Here's how this works: I finish reading something, and I tell you about it, and I try not to bore you to death. This time, reviews, of sorts, of Button Man: The Confession of Harry Exton, Nikolai Dante: Sword of the Tsar and Stickleback: England's Glory (all Rebellion, 2008).



Rebellion's been continuing a program of about two reprint collections a month. I buy almost all of them, and these are some of the latest ones. The second Button Man book reprints the second lengthy story of this sporadically-published tale by John Wagner and Arthur Ranson. It first appeared over four months in 1994, and the third wouldn't appear until 2001. In it, the mercenary Harry Exton, whom we thought dead at the end of his first adventure, wakes up in upstate New York, having been rescued and conscripted by a wealthy benefactor to serve as his new hired gun. Genuinely thrilling and full of sharp, unexpected plot twists, I still think the first two Button Man stories will make one hell of a great movie one day.

The seventh Nikolai Dante book features several shorter adventures, 26 episodes in all, published sporadically over an eighteen month run from 2005-06. It wraps up the long run which had Dante, the most wanted man on Earth, hiding out with his mother, the most notorious pirate queen of the Pacific, but there, as always, working both sides of a con. The downside to this book is that almost all of it features John Burns on art chores. Burns is a superb artist, but I simply don't enjoy his work on Dante. The character's co-creator Simon Fraser returns for the final storyline, which sees Dante pulled out of what looks certain to be the worst scrape he's ever been in and dumped in one that's even worse - a new job in the tsar's employ - and sets up a pile of new subplots and problems that are driving the strip in its current run in 2000 AD. It's very good, but Dante is at his best when he's dealing with ugly politics in the Russian court, and there's not quite as much of that in this book as I'd prefer.
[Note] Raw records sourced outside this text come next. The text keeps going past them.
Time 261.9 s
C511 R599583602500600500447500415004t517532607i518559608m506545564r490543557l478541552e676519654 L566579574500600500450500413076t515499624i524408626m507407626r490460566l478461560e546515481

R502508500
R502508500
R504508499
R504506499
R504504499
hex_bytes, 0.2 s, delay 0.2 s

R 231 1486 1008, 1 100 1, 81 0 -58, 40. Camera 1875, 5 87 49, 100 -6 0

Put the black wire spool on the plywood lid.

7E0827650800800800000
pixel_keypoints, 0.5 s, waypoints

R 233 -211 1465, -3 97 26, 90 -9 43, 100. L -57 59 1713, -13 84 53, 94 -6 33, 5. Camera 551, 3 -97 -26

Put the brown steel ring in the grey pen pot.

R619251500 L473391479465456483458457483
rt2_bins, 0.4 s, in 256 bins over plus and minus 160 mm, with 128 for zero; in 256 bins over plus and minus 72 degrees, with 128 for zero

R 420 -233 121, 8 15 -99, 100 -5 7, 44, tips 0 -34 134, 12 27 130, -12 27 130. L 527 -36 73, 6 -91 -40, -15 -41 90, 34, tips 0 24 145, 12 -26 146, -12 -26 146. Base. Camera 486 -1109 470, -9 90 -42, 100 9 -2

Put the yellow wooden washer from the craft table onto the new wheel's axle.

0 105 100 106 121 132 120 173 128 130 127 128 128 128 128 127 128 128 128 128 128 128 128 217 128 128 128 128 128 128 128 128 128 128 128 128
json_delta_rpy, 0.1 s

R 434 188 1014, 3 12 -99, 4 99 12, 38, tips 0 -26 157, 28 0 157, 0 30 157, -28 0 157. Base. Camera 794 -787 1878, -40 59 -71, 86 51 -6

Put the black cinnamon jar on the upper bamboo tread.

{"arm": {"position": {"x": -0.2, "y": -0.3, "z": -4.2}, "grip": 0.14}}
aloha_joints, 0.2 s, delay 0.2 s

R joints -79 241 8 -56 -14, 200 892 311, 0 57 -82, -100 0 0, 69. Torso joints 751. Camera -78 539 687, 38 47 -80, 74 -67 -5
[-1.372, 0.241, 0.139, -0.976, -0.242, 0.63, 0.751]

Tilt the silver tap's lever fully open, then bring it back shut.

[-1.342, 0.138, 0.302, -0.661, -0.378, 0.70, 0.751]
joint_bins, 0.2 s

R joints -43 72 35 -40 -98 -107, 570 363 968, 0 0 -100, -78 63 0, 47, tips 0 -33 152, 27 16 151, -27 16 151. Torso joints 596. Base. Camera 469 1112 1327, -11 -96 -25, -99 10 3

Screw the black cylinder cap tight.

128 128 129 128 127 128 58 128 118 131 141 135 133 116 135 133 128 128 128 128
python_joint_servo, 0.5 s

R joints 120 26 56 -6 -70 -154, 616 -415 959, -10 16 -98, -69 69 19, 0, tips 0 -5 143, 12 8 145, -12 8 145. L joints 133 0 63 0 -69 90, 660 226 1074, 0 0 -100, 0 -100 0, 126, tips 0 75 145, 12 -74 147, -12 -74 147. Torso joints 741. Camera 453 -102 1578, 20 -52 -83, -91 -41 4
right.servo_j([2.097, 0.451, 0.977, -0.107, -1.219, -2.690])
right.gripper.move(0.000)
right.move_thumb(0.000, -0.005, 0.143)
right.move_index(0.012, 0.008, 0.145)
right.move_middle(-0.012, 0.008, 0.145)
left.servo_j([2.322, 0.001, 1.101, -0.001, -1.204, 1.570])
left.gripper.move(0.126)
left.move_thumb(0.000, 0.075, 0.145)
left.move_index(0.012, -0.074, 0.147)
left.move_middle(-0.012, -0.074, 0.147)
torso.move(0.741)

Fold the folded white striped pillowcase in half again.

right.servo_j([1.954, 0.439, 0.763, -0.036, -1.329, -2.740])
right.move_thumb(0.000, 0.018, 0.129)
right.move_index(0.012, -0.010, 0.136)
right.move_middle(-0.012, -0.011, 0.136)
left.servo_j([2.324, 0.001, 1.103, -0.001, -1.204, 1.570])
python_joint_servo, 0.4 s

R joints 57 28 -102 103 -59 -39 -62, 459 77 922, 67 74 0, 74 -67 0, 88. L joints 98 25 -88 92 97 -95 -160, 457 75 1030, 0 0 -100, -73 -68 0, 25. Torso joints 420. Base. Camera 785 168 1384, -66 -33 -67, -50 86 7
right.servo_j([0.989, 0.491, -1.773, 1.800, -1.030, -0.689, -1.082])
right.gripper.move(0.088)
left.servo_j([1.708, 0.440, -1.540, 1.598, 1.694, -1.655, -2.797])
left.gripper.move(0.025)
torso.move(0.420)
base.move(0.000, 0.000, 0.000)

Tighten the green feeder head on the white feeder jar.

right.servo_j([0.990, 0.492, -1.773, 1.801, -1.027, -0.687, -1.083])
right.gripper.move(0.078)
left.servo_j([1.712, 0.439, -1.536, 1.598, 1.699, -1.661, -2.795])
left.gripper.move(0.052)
I think most American readers have not yet heard of Stickleback, and, good Lord, are you ever missing out. The brainchild of Ian Edginton and D'Israeli, this misshapen, vulgar gentleman with the hunchback, hideously deformed and visible spine and long nose is the Pope of Crime in Victorian London, a place beset by Lovecraftian nightmares, secret societies, ancient evils, Chinese dragons and undead cowboys. He's appeared so far in two series, starting in 2007. These are compiled here along with supplemental material from D'Israeli's sketchbook, and if there was any justice in the world, I could take myself an apple to work in a Stickleback lunchbox. To be fair, I was pleased but not blown away by the first series when it initially ran; the creators made the unusual decision to frame Stickleback and his world through the eyes of his antagonist, Detective Inspector Valentine Bey, and several episodes passed with only the briefest glimpse of the villain. But it gels perfectly in the end, and the second series is just thunderously weird and wonderful, with a new, left-field jawdropper every five pages or so, as Stickleback and his crew match wits with Wild Bill Hickock and his travelling freakshow. Absolutely essential stuff - now when the heck do we get a third series, Tharg?